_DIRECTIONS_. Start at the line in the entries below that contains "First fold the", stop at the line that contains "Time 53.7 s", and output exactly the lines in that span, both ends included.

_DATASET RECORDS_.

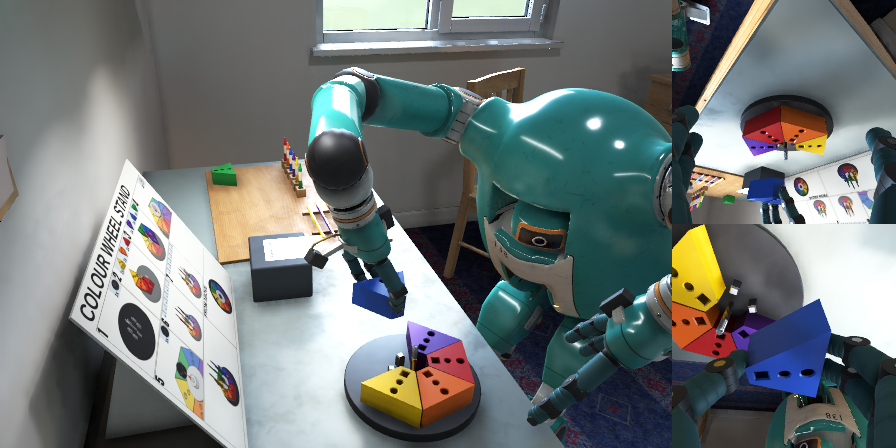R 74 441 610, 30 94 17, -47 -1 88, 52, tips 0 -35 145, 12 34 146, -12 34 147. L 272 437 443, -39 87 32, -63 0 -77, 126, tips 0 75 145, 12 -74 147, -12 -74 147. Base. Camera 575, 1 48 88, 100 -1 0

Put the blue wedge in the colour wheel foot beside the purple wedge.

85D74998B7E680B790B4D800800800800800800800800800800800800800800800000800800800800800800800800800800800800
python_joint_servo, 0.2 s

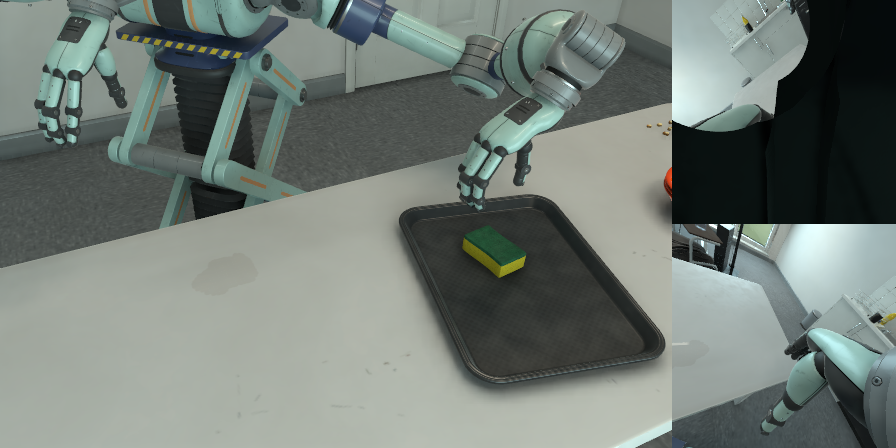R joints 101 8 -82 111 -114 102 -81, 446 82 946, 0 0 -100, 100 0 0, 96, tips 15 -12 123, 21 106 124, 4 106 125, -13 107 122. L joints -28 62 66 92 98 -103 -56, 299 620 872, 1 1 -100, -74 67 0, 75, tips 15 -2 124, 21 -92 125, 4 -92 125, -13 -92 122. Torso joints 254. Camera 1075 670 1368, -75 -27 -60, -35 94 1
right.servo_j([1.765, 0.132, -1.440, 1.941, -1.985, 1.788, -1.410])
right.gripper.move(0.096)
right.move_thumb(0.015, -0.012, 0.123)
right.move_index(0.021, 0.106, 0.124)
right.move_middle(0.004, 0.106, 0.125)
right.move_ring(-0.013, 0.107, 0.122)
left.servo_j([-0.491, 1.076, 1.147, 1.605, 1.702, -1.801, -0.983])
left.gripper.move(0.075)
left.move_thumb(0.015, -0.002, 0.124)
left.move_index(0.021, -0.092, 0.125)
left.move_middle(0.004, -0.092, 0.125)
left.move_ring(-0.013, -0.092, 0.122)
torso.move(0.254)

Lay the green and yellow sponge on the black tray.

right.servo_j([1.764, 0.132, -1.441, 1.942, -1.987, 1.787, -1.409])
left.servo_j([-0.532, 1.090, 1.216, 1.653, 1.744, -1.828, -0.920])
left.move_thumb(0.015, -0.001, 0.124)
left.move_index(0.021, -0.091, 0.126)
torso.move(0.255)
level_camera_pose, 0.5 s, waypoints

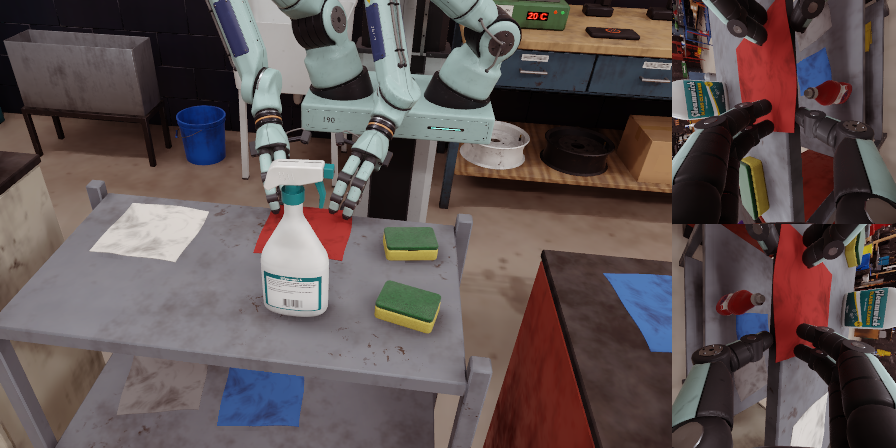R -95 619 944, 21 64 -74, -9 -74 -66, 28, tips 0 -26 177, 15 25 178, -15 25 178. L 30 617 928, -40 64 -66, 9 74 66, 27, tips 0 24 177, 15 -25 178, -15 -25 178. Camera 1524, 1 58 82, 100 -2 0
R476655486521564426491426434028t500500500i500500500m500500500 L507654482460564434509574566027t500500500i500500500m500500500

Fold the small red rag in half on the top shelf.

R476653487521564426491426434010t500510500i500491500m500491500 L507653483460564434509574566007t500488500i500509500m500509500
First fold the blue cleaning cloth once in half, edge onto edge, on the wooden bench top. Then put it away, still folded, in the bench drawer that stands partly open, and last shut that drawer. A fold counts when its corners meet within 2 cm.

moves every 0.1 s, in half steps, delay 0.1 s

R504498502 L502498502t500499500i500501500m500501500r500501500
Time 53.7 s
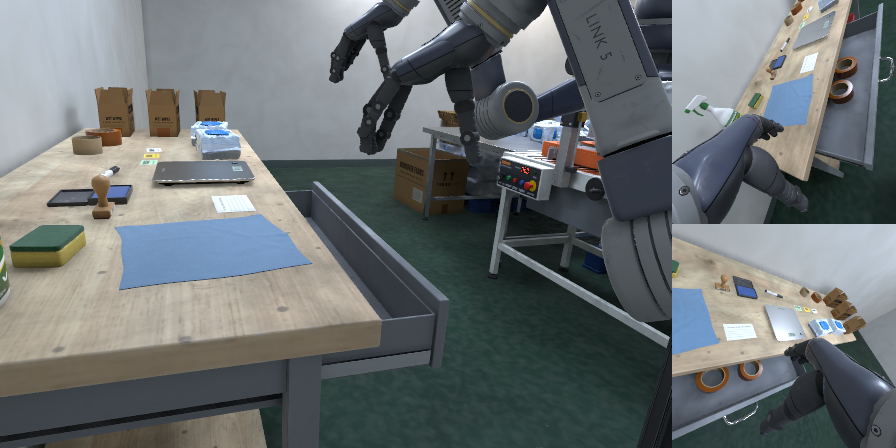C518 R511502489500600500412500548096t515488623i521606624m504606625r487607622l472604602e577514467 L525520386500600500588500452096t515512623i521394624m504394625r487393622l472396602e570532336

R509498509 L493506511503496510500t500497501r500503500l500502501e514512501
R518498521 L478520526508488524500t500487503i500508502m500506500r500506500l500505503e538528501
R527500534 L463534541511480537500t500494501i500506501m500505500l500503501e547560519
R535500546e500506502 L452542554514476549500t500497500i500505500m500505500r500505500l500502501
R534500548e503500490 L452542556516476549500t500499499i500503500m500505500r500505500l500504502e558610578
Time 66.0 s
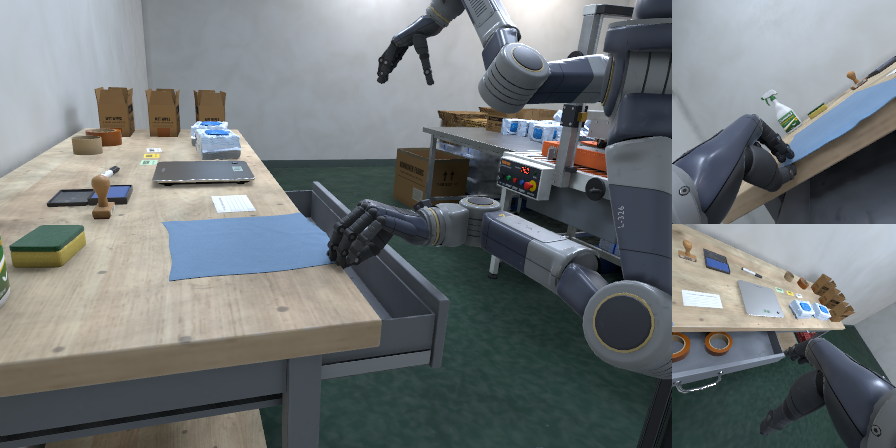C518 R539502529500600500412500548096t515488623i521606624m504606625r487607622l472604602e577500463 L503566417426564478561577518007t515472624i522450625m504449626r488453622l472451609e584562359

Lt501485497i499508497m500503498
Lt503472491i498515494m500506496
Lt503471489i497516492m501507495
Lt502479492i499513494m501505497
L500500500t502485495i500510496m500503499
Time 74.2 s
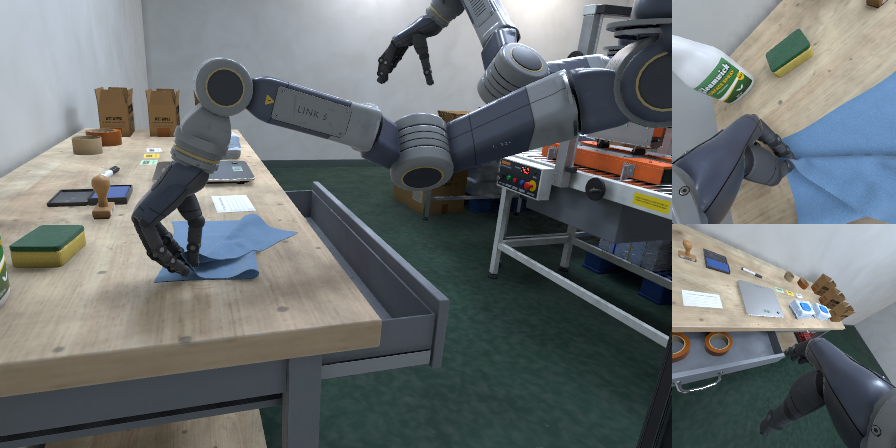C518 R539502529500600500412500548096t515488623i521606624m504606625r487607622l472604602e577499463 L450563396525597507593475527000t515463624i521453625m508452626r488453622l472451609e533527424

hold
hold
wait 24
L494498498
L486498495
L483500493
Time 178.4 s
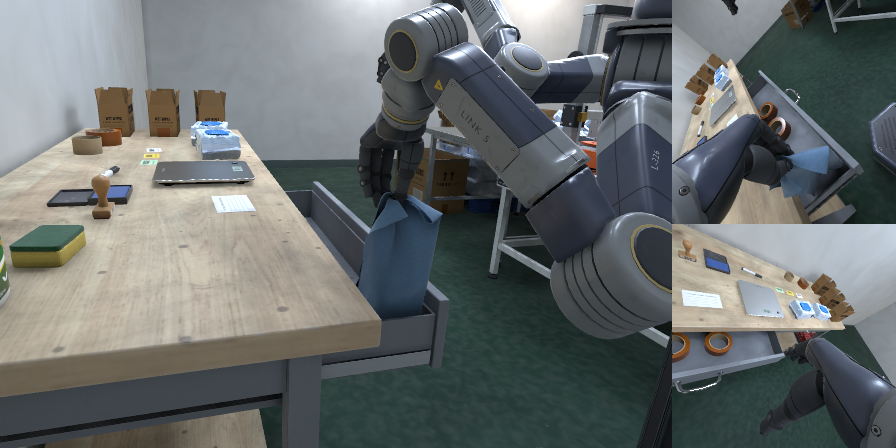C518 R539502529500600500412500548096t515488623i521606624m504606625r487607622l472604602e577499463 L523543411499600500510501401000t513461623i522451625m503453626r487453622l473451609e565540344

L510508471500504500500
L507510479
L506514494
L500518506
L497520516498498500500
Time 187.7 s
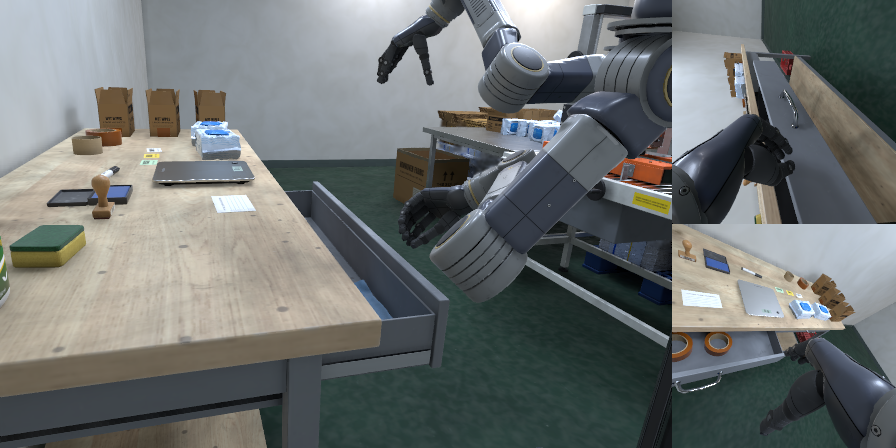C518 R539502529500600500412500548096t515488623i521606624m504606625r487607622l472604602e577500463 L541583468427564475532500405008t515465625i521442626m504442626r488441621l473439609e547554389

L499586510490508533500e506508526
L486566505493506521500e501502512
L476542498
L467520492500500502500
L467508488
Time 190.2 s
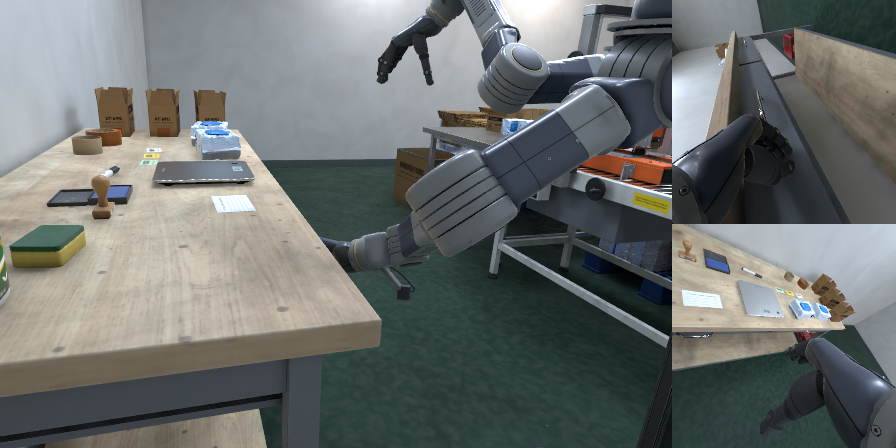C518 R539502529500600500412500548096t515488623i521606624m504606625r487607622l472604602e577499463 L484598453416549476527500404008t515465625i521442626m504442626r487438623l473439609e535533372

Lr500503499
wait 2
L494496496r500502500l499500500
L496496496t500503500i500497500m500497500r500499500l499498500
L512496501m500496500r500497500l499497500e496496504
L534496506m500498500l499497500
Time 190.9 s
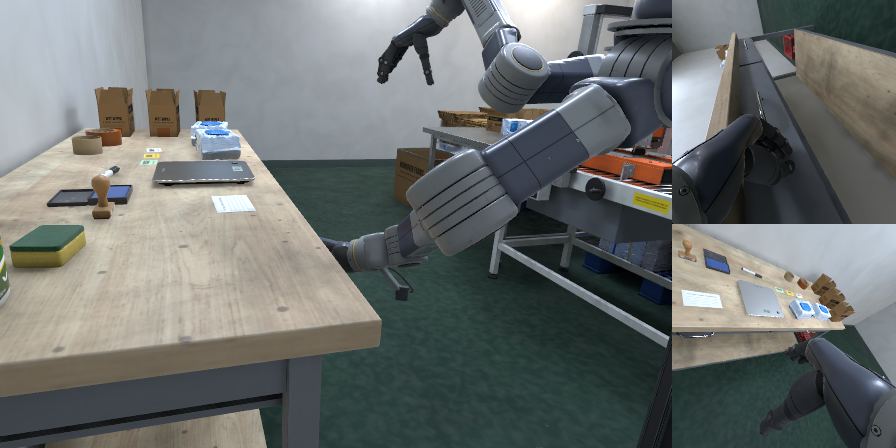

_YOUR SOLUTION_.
First fold the blue cleaning cloth once in half, edge onto edge, on the wooden bench top. Then put it away, still folded, in the bench drawer that stands partly open, and last shut that drawer. A fold counts when its corners meet within 2 cm.

moves every 0.1 s, in half steps, delay 0.1 s

R504498502 L502498502t500499500i500501500m500501500r500501500
Time 53.7 s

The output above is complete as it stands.